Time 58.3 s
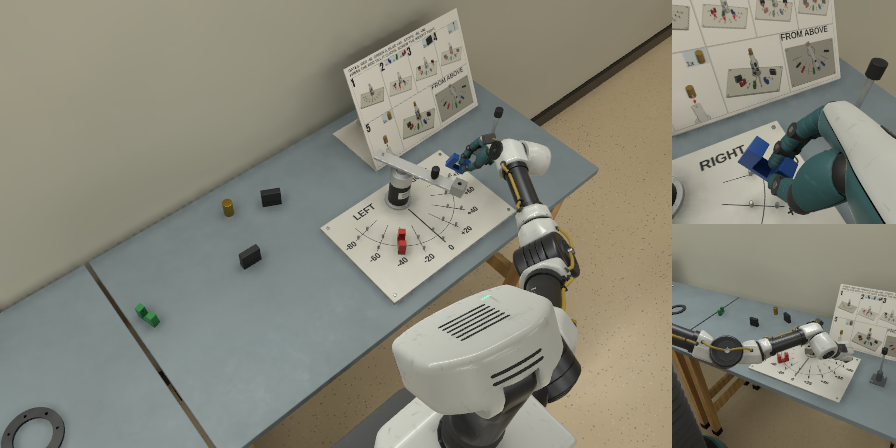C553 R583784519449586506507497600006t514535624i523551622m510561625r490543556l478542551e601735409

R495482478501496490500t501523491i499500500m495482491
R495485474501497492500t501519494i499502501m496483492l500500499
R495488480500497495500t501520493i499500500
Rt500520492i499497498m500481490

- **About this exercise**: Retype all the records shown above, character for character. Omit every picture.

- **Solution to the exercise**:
Time 58.3 s
C553 R583784519449586506507497600006t514535624i523551622m510561625r490543556l478542551e601735409

R495482478501496490500t501523491i499500500m495482491
R495485474501497492500t501519494i499502501m496483492l500500499
R495488480500497495500t501520493i499500500
Rt500520492i499497498m500481490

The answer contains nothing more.